The rupee has depreciated by 7.43 per cent and weakened by 2.66 per cent in the current financial year.
Government bond yields rose sharply during early trading hours on Monday, amid a broad sell-off triggered by a surge in global crude oil prices, following escalating tensions in West Asia, dealers said. The spike in oil prices, coupled with a rise in US Treasury yields and depreciation in the rupee, exerted upward pressure on domestic yields during the session, according to traders.
However, bond yields eased toward the end of the trade after the central bank conducted its scheduled open market operation (OMO) purchase, buying securities at prices higher than prevailing market levels, which helped stabilise sentiment. The yield on the benchmark 10-year government bond rose up to 6.77 per cent during the day before settling at 6.72 per cent, against the previous close of 6.69 per cent.

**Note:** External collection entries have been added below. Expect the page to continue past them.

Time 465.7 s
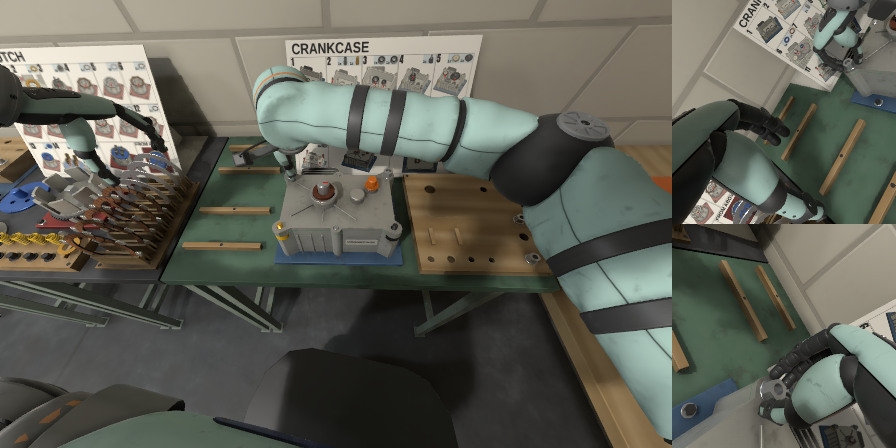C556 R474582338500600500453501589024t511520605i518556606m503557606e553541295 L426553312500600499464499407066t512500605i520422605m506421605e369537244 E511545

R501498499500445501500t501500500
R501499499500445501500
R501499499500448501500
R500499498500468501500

The central bank conducted an OMO purchase auction of government securities, accepting bids worth ₹50,000 crore across seven securities to infuse durable liquidity into the banking system.
“Today’s sell-off in bonds was largely a reaction to the sharp jump in crude oil prices after the escalation in West Asia. Higher oil prices pushed up US yields and put pressure on the rupee, which spilled over into the domestic bond market. The market did stabilise somewhat later in the session after the OMO auction, but volatility is likely to persist as long as crude prices remain elevated,” a dealer at a primary dealership said.

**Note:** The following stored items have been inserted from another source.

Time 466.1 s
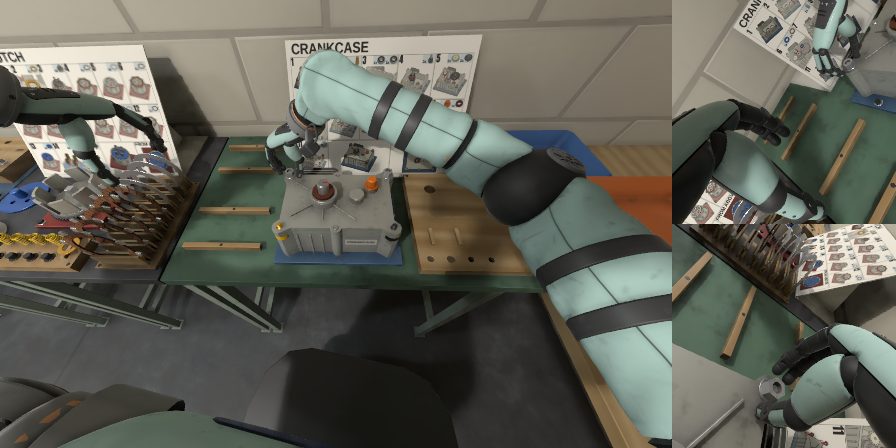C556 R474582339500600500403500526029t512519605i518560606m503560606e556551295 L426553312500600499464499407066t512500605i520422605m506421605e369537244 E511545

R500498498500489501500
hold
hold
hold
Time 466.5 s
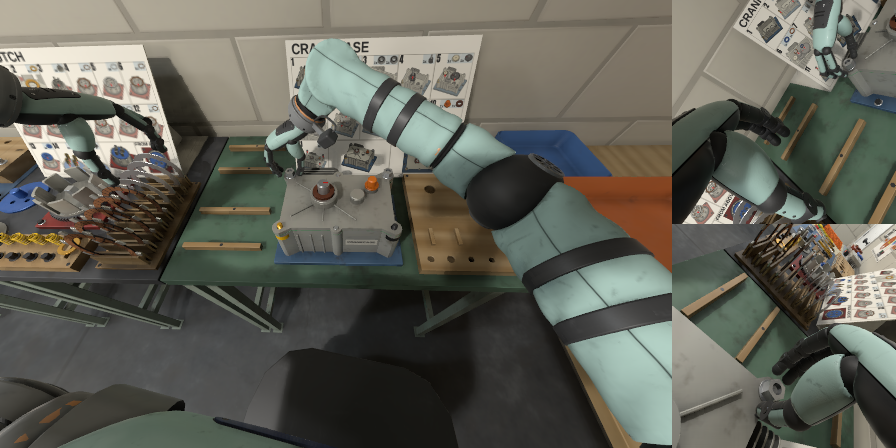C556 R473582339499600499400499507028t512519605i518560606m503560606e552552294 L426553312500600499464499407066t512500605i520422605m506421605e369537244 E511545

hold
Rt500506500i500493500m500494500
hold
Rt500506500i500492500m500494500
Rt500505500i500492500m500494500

The RBI also conducted a switch auction of government securities, in which market participants offered multiple short-dated bonds in exchange for longer-tenor securities, with only a few tranches receiving bids. The central bank accepted offers worth ₹6,309 crore in face value across three source securities 7.33% GS 2026, 5.74% GS 2026, 8.15% GS 2026, and 8.24% GS 2027, against the notified amount of ₹20,000 crore. In return, the RBI issued longer-dated bonds including 6.57% GS 2033, 7.62% GS 2039, and 7.40% GS 2062. No offers were accepted for some tranches such as 6.97% GS 2026 and one 8.24% GS 2027 switch.
Dealers said the outlook for upcoming session remained uncertain and will largely depend on overnight movements in crude oil prices, US yields and the currency, with the five-year overnight indexed swap (OIS) rate currently hovering around 6.40 per cent, indicating expectations of tighter interest rate conditions.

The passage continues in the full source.